In der damaligen Zeit, vor rund 400 Jahren, war dies ihrer Zeit voraus. Mehrere religiöse Frauen standen damals für einen mutigen, selbstbewussten religiösen Aufbruch wie Teresa von Ávila in Spanien und Mary Ward in England. Alle gründeten trotz Widerstands vonseiten der Kirche Frauenorden. So musste Johanna Franziska von Chantal mit der Unterstützung ihres geistlichen Begleiters, des Bischofs Franz von Sales, ihre damals modernen Ansichten der Zeit anpassen.

Ihr bodenständiges Engagement für die Familie und den Aufbau eines Frauenordens könnte Anstoss geben, sich dem Leben zuzuwenden und sich hinzugeben, eben Care zu leben. Zu betonen ist, dass sie beides miteinander in Einklang brachte: Das Dasein für ihre Kinder und den Aufbau eines Ordens. Die Verbindung von «ganz in der Welt sein» und einem geistlichen Weg kann ansteckend sein. So ist es nicht verwunderlich, dass Johanna Franziska von Chantal beispielsweise für eine glückliche Geburt angerufen wurde. Denn diese Heilige lebte ganz und gar, modern ausgedrückt, «Care».

Solche Gestalten können Frauen und Männer ermutigen, sich für das allumfassende Leben zu entscheiden, und zwar konkret. Die Verteidigung der Satelliten im Weltall, der Kampf der Nationen um die nächste Mondlandung, das Entwickeln der Künstlichen Intelligenz, die meiner Meinung nach zunehmende Verrohung in der Gesellschaft sind nicht alles. Die beängstigende weltweite Klimaerwärmung schreit zum Himmel. Die Vorstellung, dass die Arktis dahinschmilzt und Menschen in Indien nicht mehr ohne Temperaturen über 50 Grad leben können, erschlägt uns, wenn wir uns einen Moment darauf einlassen. Welche Welt hinterlassen wir?

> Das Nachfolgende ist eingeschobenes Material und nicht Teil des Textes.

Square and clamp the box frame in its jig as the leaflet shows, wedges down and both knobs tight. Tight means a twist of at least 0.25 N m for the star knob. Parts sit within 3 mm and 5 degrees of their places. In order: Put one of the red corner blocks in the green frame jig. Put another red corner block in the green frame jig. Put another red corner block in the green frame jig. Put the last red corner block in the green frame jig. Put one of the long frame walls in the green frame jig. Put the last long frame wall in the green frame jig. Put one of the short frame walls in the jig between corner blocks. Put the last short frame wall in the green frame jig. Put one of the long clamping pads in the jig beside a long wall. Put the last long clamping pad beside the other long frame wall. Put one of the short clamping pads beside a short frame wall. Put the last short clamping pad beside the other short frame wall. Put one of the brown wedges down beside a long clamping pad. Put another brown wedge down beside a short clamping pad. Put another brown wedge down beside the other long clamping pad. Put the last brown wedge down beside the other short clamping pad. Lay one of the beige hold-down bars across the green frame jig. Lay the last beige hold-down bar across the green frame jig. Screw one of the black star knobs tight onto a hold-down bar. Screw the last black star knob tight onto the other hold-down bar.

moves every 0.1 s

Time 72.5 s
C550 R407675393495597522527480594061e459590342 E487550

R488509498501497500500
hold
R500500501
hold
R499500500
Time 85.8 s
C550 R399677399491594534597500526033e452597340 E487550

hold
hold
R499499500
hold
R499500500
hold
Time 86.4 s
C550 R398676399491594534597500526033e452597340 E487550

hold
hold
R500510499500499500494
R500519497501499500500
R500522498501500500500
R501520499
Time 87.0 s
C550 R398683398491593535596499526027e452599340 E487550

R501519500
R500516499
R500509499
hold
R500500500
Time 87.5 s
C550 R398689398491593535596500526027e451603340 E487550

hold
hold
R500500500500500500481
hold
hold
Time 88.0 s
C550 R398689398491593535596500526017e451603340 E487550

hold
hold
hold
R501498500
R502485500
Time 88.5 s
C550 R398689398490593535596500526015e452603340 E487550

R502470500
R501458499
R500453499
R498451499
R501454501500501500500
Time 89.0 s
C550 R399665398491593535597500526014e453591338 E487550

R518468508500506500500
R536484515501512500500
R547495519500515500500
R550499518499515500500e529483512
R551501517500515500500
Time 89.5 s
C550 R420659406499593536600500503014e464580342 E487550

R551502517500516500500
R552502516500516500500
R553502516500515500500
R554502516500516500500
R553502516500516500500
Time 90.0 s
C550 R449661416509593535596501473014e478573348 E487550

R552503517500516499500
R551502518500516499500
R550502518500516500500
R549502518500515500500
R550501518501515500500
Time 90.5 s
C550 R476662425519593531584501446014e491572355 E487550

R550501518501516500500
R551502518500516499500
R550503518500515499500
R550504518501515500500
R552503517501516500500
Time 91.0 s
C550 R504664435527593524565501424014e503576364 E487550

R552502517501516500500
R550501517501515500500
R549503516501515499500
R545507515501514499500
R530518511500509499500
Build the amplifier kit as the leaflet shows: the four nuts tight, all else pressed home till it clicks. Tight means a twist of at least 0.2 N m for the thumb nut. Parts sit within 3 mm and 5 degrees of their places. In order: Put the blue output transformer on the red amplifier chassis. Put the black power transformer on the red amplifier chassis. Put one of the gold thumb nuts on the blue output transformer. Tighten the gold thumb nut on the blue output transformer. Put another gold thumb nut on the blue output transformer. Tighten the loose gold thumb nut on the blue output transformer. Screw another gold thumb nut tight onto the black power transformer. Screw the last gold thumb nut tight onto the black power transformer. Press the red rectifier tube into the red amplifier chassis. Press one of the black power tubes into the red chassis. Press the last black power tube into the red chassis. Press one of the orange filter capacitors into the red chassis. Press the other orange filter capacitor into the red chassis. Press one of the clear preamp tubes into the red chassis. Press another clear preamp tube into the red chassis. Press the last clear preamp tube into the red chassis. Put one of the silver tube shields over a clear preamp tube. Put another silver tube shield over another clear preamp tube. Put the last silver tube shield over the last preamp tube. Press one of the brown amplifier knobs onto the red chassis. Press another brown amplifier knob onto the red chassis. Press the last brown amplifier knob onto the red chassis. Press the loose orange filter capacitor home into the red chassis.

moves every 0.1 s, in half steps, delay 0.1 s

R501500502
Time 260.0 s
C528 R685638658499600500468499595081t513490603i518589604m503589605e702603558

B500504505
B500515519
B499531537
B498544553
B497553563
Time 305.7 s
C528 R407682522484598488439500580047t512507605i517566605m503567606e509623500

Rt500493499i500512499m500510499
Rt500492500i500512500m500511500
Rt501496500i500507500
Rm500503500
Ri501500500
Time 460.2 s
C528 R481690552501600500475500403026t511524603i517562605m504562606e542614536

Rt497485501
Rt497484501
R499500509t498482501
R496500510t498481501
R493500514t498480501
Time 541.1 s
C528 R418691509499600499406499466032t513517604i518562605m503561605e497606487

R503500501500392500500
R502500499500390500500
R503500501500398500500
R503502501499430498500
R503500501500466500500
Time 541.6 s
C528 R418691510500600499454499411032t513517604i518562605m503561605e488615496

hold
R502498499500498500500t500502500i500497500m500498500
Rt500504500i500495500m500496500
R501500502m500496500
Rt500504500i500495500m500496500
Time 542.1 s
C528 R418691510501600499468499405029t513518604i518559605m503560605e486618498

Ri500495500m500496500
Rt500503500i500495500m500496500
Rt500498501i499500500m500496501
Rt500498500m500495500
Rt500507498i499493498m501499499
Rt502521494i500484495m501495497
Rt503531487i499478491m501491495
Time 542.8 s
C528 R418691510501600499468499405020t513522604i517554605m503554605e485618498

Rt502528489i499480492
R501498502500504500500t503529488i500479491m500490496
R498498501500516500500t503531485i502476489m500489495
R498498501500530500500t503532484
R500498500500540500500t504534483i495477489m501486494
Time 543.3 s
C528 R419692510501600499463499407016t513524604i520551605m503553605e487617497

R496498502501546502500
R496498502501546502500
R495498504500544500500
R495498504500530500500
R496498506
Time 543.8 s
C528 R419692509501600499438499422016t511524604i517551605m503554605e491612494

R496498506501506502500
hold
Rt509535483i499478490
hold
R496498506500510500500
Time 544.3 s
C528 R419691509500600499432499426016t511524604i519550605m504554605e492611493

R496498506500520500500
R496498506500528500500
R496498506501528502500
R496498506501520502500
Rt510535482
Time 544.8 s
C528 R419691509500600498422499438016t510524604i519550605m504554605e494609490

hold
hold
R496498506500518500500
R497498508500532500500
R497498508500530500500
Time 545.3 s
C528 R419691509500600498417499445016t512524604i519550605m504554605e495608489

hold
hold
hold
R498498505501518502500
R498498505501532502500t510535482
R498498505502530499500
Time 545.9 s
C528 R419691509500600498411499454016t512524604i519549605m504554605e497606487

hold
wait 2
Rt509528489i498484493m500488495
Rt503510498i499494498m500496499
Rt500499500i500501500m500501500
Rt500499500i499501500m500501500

Care, Sorge, Fürsorge im besten Sinn, Zuwendung, Nachhaltigkeit und sich um das Leben kümmern: Das ist der Ruf der Stunde.

Am Sonntag, an dem ich diese Gedanken schreibe, saugt die trockene Erde den Regen auf. Sie atmet auf, die Tiere trinken das kostbare Gut, das Grün der Pflanzen wird wieder sichtbar, die Menschen atmen auf. Die Dankbarkeit für all das spornt mich an, in mich zu gehen, zu danken, zu bitten und ganz im Sinne der Heiligen vor uns und mit uns – so glauben es die orthodoxen Christen – sich dem Leben erneut zuzuwenden und es konkret zu hegen und zu pflegen.

Anna-Marie Fürst, Theologin, arbeitet in der Gefängnisseelsorge und in der Seelsorge für Menschen mit Behinderung in den Kantonen Basel-Stadt und Zug.